Harvard Drug Study of FDA Deadlines Finds Increased Recalls

Recalled pharmaceutical drugs such as Vioxx, Bextra, Rezulin, and Baycol all were approved by the United States Food and Drug Administration (FDA) under speedy approval deadlines enacted in 1992 according to a Harvard study published in today’s New England Journal of Medicine. The New England Journal Article discusses the deadlines enacted in 1992 that required FDA approval of drugs within 12 months for most drugs submitted by pharmaceutical companies for sppedy approval and within 6 months for drugs designated as high priority for potentially life saving benefits. The speedy approval deadlines for most drugs was tightened to 10 months in 1997. Under the 1992 legislation the drug companies paid millions of dollars to the FDA for the speedy approval and the FDA was financially penalized if the drugs were not approved on schedule.
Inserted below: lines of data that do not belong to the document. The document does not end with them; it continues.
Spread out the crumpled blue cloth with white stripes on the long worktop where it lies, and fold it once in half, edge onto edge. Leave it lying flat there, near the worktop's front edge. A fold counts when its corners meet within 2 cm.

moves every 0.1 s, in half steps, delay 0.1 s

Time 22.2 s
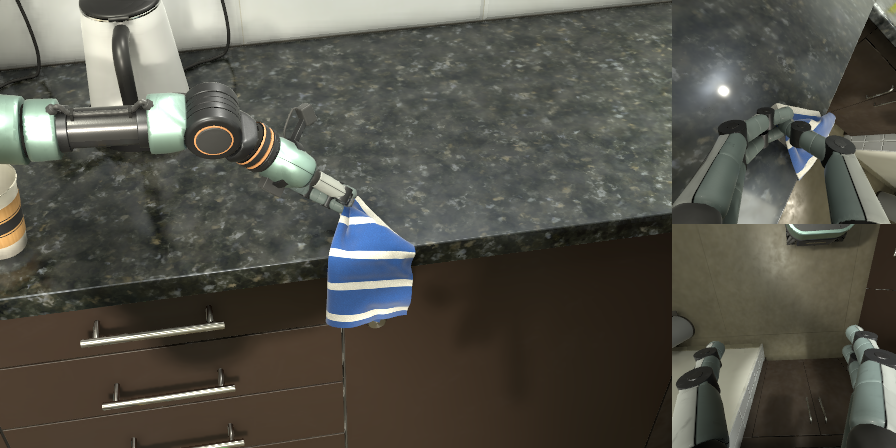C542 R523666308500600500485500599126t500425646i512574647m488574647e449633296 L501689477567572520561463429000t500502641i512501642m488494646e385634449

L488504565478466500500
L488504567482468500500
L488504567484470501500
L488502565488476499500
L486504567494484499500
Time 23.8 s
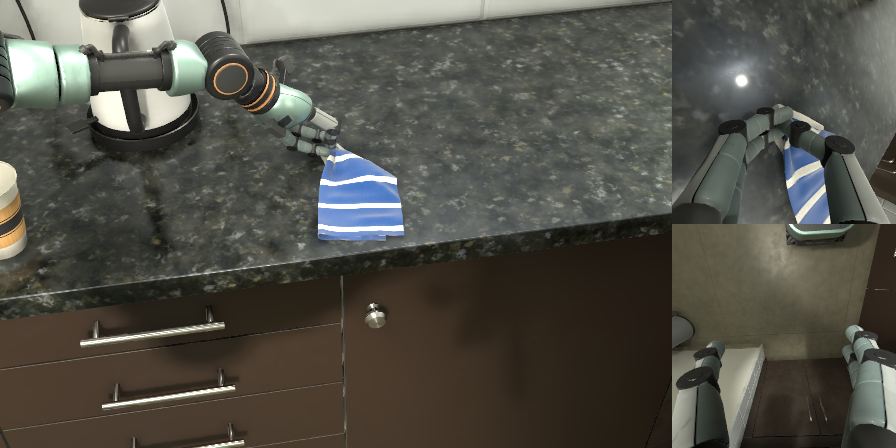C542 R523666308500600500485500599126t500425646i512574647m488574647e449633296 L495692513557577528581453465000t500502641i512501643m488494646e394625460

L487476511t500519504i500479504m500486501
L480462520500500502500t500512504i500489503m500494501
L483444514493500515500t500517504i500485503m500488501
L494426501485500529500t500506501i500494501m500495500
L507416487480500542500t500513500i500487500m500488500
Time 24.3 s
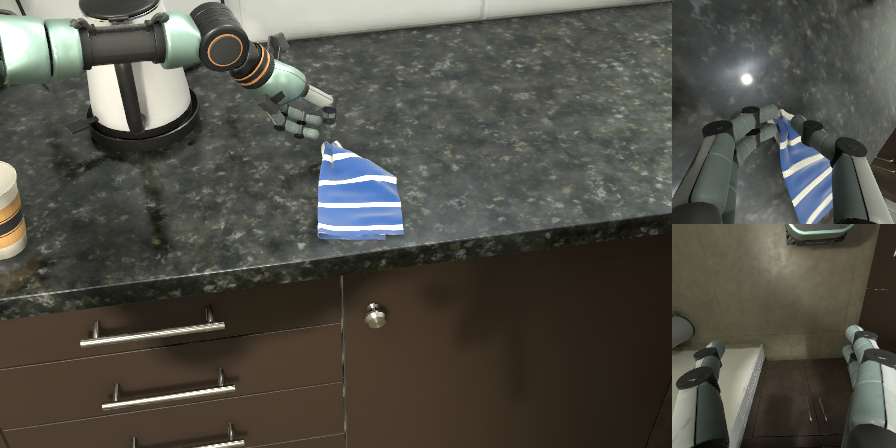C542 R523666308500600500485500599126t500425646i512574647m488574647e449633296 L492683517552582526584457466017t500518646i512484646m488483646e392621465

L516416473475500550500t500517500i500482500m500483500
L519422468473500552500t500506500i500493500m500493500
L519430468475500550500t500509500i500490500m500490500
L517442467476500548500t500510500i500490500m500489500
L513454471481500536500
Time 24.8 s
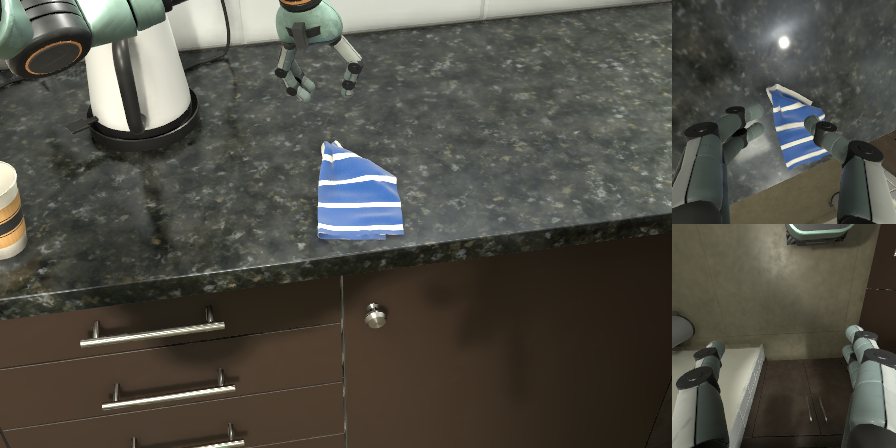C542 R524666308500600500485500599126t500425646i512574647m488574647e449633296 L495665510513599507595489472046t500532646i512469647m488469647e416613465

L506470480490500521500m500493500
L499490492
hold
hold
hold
This created a financial incentive for the FDA to approve a drug that might not be safe for the public in my opinion.
Harvard professor Daniel Carperter found that approval of drugs was 3.4 times more likely in the two months before the user fee deadline than at any other time. The study also found that drugs approved in the just before deadline time frame had a four to five fold rate of later being withdrawn or requiring additional later safety warnings.
This New England Journal article raises important public policy questions about the wisdom of the current FDA speedy approval rules that subject the FDA to financial penalties if it delays approval of a drug that may have a public health risk.